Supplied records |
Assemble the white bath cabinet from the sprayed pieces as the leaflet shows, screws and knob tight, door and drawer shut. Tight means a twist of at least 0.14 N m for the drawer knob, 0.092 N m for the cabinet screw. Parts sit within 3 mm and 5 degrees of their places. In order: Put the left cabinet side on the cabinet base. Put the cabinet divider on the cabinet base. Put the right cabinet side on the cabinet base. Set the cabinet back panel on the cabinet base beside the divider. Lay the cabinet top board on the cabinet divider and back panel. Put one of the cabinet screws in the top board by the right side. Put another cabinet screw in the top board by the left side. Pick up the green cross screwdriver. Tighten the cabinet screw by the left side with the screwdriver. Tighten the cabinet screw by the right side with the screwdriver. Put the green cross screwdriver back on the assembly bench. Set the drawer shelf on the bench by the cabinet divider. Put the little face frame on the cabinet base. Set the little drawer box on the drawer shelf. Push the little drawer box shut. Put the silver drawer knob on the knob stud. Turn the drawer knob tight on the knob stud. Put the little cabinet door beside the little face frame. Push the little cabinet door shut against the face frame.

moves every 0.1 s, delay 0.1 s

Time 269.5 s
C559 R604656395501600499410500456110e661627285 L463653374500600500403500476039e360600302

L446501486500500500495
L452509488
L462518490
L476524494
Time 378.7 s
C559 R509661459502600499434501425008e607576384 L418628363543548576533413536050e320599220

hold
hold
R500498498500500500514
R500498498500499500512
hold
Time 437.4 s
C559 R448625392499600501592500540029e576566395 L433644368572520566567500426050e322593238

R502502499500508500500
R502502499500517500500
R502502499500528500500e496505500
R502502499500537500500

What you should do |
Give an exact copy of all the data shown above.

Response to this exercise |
Assemble the white bath cabinet from the sprayed pieces as the leaflet shows, screws and knob tight, door and drawer shut. Tight means a twist of at least 0.14 N m for the drawer knob, 0.092 N m for the cabinet screw. Parts sit within 3 mm and 5 degrees of their places. In order: Put the left cabinet side on the cabinet base. Put the cabinet divider on the cabinet base. Put the right cabinet side on the cabinet base. Set the cabinet back panel on the cabinet base beside the divider. Lay the cabinet top board on the cabinet divider and back panel. Put one of the cabinet screws in the top board by the right side. Put another cabinet screw in the top board by the left side. Pick up the green cross screwdriver. Tighten the cabinet screw by the left side with the screwdriver. Tighten the cabinet screw by the right side with the screwdriver. Put the green cross screwdriver back on the assembly bench. Set the drawer shelf on the bench by the cabinet divider. Put the little face frame on the cabinet base. Set the little drawer box on the drawer shelf. Push the little drawer box shut. Put the silver drawer knob on the knob stud. Turn the drawer knob tight on the knob stud. Put the little cabinet door beside the little face frame. Push the little cabinet door shut against the face frame.

moves every 0.1 s, delay 0.1 s

Time 269.5 s
C559 R604656395501600499410500456110e661627285 L463653374500600500403500476039e360600302

L446501486500500500495
L452509488
L462518490
L476524494
Time 378.7 s
C559 R509661459502600499434501425008e607576384 L418628363543548576533413536050e320599220

hold
hold
R500498498500500500514
R500498498500499500512
hold
Time 437.4 s
C559 R448625392499600501592500540029e576566395 L433644368572520566567500426050e322593238

R502502499500508500500
R502502499500517500500
R502502499500528500500e496505500
R502502499500537500500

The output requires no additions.